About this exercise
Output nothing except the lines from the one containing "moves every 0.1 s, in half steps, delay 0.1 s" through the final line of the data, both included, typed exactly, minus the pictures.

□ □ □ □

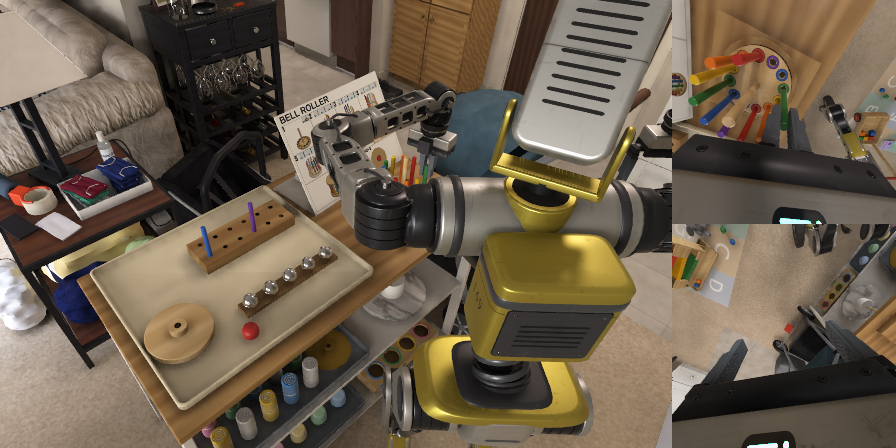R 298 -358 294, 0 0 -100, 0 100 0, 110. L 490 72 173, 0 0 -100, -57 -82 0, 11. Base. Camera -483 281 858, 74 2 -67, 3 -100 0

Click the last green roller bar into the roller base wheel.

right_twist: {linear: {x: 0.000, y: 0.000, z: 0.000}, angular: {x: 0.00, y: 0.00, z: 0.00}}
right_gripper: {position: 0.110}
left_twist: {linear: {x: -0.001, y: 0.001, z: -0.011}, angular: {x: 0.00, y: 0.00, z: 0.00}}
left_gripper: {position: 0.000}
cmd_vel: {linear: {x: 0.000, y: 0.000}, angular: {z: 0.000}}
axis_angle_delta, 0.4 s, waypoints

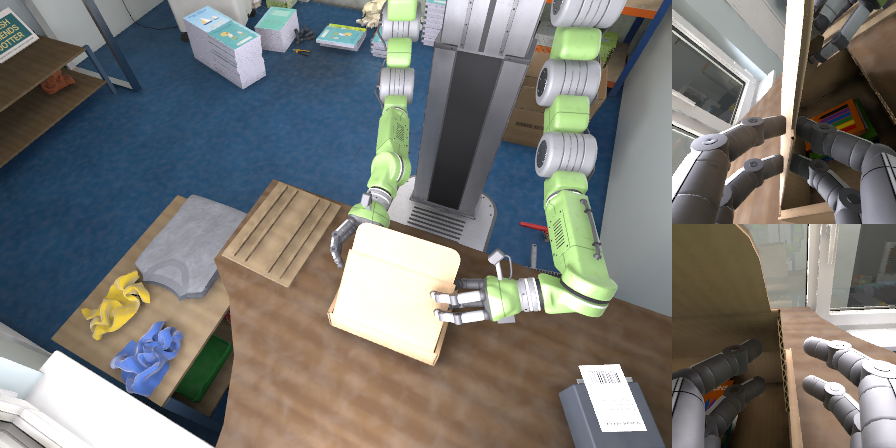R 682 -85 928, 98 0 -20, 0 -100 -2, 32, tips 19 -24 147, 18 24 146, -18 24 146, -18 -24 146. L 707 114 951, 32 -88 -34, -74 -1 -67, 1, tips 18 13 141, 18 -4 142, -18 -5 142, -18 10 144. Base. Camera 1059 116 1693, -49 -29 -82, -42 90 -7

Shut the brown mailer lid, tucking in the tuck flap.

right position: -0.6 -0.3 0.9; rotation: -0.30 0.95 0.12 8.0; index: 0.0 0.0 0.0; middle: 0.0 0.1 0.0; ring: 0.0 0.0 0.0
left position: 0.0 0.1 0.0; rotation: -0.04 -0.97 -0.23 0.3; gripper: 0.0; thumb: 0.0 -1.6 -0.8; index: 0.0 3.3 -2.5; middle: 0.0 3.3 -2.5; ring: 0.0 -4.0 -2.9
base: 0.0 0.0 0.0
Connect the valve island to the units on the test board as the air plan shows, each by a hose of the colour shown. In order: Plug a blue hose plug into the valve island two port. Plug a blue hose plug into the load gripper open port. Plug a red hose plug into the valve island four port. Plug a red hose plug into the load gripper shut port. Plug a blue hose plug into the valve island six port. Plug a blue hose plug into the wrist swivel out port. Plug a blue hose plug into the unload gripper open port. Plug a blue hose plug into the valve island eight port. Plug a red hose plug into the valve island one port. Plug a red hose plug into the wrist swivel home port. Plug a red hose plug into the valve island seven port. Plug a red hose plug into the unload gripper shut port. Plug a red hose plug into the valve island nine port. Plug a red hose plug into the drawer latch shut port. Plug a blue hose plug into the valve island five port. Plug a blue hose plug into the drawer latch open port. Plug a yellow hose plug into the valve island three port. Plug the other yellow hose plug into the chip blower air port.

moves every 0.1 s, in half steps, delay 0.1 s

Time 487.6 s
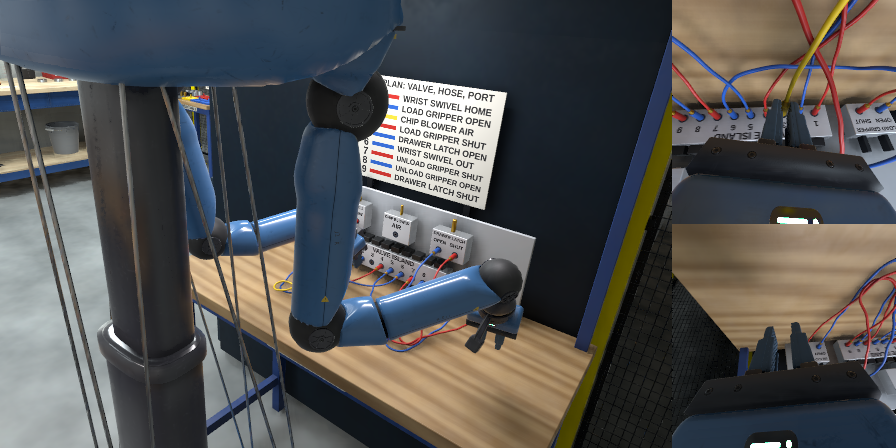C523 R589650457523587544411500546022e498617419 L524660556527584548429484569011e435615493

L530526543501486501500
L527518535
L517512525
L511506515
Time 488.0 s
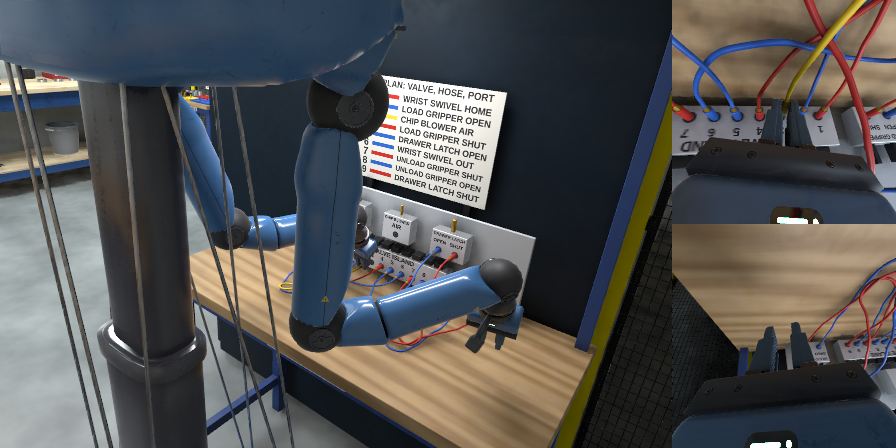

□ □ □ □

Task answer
moves every 0.1 s, in half steps, delay 0.1 s

Time 487.6 s
C523 R589650457523587544411500546022e498617419 L524660556527584548429484569011e435615493

L530526543501486501500
L527518535
L517512525
L511506515
Time 488.0 s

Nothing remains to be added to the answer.